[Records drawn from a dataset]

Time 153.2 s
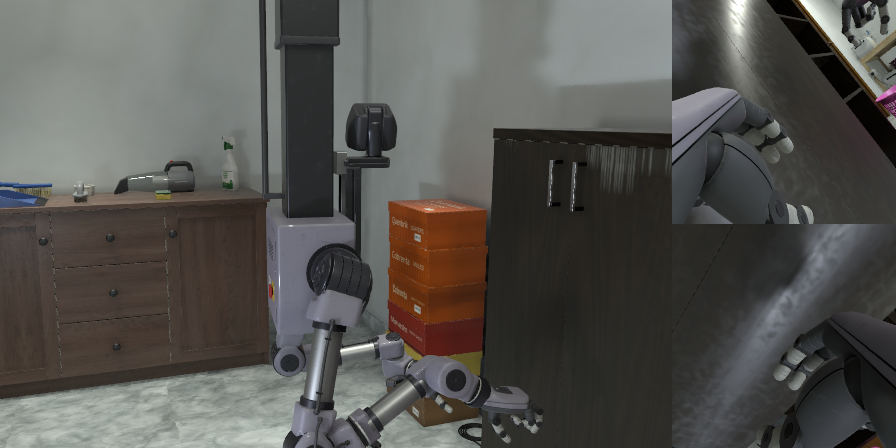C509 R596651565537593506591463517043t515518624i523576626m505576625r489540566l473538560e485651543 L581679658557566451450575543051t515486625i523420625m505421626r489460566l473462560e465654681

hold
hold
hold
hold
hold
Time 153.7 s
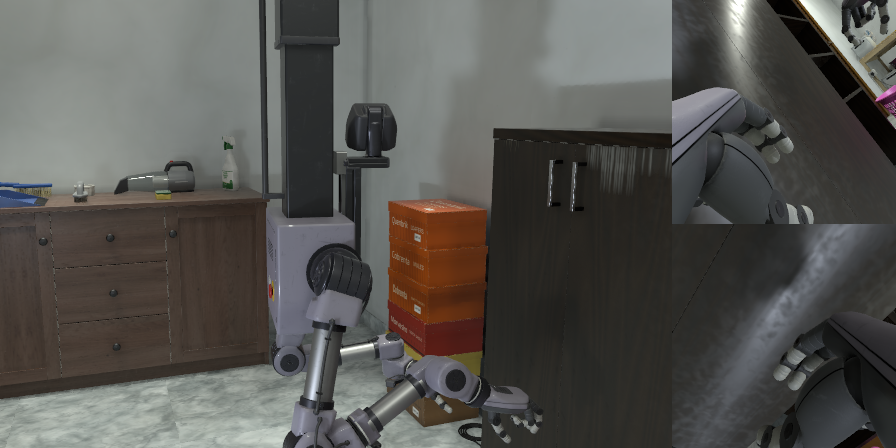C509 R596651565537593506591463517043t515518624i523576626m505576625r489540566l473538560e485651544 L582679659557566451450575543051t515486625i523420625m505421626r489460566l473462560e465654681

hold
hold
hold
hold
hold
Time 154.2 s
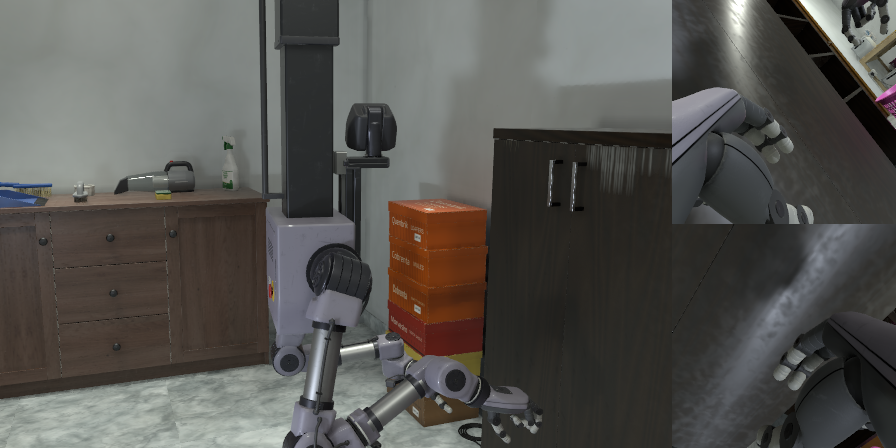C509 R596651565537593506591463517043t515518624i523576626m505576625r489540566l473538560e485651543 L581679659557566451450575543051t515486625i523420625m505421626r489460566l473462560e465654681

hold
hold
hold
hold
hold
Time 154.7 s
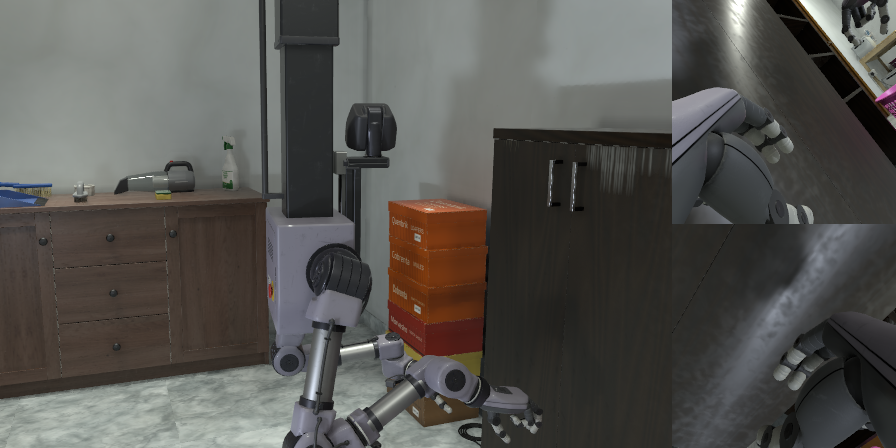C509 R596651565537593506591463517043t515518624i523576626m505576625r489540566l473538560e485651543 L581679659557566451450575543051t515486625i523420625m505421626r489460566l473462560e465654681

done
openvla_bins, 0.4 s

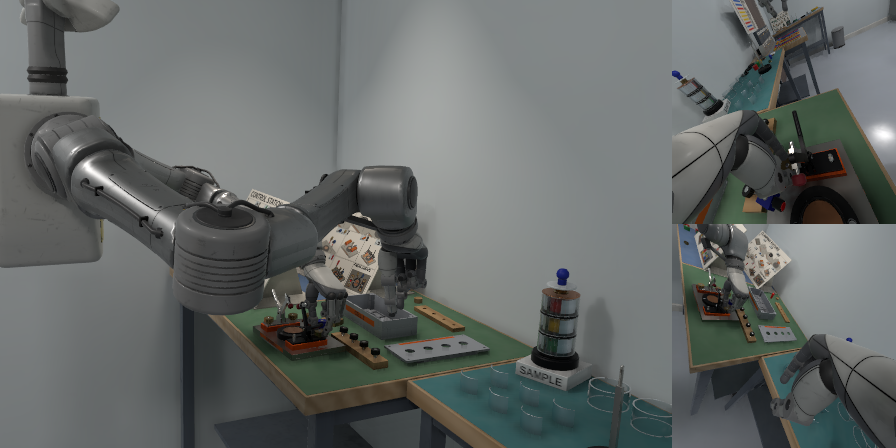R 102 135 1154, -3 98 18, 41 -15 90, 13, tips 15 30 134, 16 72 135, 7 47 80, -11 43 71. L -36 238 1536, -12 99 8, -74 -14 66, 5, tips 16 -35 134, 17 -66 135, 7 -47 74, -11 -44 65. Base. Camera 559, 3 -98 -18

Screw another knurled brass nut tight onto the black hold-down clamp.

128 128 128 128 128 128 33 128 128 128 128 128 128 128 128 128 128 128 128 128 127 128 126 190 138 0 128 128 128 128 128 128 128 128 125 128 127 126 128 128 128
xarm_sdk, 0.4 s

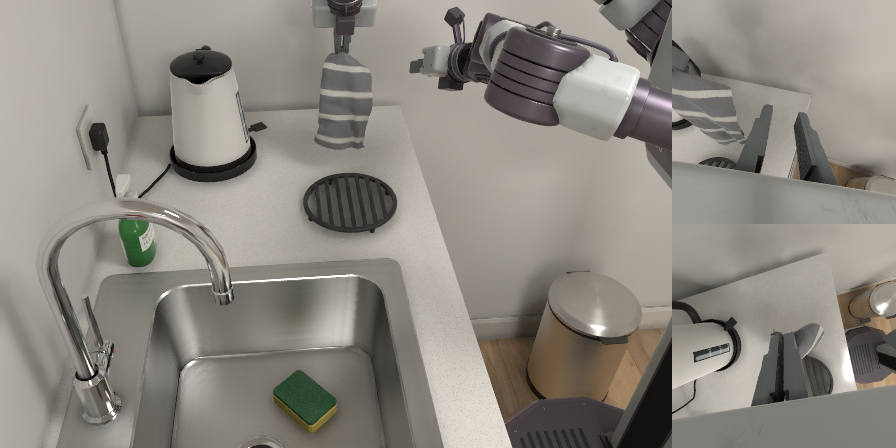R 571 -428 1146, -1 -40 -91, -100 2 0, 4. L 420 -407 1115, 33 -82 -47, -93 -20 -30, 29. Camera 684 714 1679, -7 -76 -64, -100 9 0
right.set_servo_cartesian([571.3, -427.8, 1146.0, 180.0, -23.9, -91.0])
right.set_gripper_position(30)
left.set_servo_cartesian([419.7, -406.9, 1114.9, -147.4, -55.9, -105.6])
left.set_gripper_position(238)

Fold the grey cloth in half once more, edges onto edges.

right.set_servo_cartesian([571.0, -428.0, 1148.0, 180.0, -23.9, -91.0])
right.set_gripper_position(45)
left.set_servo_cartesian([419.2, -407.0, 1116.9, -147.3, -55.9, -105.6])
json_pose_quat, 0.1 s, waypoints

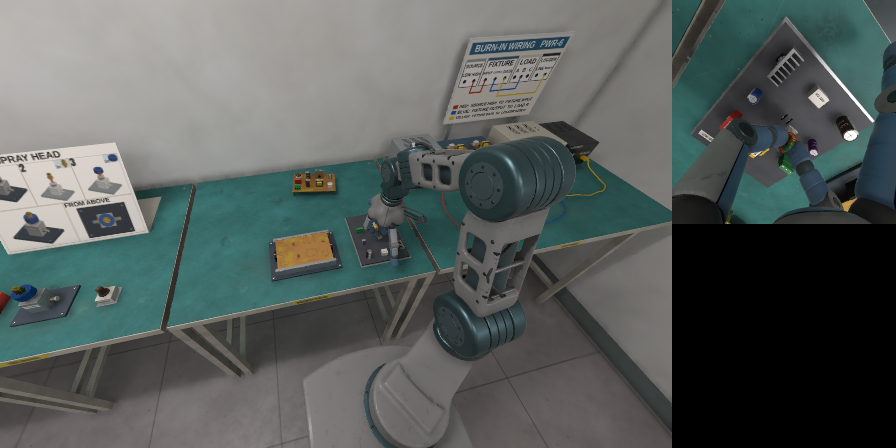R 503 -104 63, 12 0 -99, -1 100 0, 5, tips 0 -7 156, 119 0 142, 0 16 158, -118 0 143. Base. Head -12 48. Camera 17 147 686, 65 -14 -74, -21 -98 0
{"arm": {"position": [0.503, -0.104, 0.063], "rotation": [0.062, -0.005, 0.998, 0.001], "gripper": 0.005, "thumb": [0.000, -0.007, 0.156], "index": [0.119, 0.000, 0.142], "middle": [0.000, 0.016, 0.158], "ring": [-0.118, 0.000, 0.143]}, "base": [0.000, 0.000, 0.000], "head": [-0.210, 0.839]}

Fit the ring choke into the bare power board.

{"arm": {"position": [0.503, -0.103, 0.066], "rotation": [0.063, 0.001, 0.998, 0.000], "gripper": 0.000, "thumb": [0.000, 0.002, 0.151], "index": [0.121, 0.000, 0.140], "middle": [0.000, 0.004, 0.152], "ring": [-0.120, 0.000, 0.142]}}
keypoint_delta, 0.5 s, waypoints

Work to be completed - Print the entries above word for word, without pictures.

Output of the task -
Time 153.2 s
C509 R596651565537593506591463517043t515518624i523576626m505576625r489540566l473538560e485651543 L581679658557566451450575543051t515486625i523420625m505421626r489460566l473462560e465654681

hold
hold
hold
hold
hold
Time 153.7 s
C509 R596651565537593506591463517043t515518624i523576626m505576625r489540566l473538560e485651544 L582679659557566451450575543051t515486625i523420625m505421626r489460566l473462560e465654681

hold
hold
hold
hold
hold
Time 154.2 s
C509 R596651565537593506591463517043t515518624i523576626m505576625r489540566l473538560e485651543 L581679659557566451450575543051t515486625i523420625m505421626r489460566l473462560e465654681

hold
hold
hold
hold
hold
Time 154.7 s
C509 R596651565537593506591463517043t515518624i523576626m505576625r489540566l473538560e485651543 L581679659557566451450575543051t515486625i523420625m505421626r489460566l473462560e465654681

done
openvla_bins, 0.4 s

R 102 135 1154, -3 98 18, 41 -15 90, 13, tips 15 30 134, 16 72 135, 7 47 80, -11 43 71. L -36 238 1536, -12 99 8, -74 -14 66, 5, tips 16 -35 134, 17 -66 135, 7 -47 74, -11 -44 65. Base. Camera 559, 3 -98 -18

Screw another knurled brass nut tight onto the black hold-down clamp.

128 128 128 128 128 128 33 128 128 128 128 128 128 128 128 128 128 128 128 128 127 128 126 190 138 0 128 128 128 128 128 128 128 128 125 128 127 126 128 128 128
xarm_sdk, 0.4 s

R 571 -428 1146, -1 -40 -91, -100 2 0, 4. L 420 -407 1115, 33 -82 -47, -93 -20 -30, 29. Camera 684 714 1679, -7 -76 -64, -100 9 0
right.set_servo_cartesian([571.3, -427.8, 1146.0, 180.0, -23.9, -91.0])
right.set_gripper_position(30)
left.set_servo_cartesian([419.7, -406.9, 1114.9, -147.4, -55.9, -105.6])
left.set_gripper_position(238)

Fold the grey cloth in half once more, edges onto edges.

right.set_servo_cartesian([571.0, -428.0, 1148.0, 180.0, -23.9, -91.0])
right.set_gripper_position(45)
left.set_servo_cartesian([419.2, -407.0, 1116.9, -147.3, -55.9, -105.6])
json_pose_quat, 0.1 s, waypoints

R 503 -104 63, 12 0 -99, -1 100 0, 5, tips 0 -7 156, 119 0 142, 0 16 158, -118 0 143. Base. Head -12 48. Camera 17 147 686, 65 -14 -74, -21 -98 0
{"arm": {"position": [0.503, -0.104, 0.063], "rotation": [0.062, -0.005, 0.998, 0.001], "gripper": 0.005, "thumb": [0.000, -0.007, 0.156], "index": [0.119, 0.000, 0.142], "middle": [0.000, 0.016, 0.158], "ring": [-0.118, 0.000, 0.143]}, "base": [0.000, 0.000, 0.000], "head": [-0.210, 0.839]}

Fit the ring choke into the bare power board.

{"arm": {"position": [0.503, -0.103, 0.066], "rotation": [0.063, 0.001, 0.998, 0.000], "gripper": 0.000, "thumb": [0.000, 0.002, 0.151], "index": [0.121, 0.000, 0.140], "middle": [0.000, 0.004, 0.152], "ring": [-0.120, 0.000, 0.142]}}
keypoint_delta, 0.5 s, waypoints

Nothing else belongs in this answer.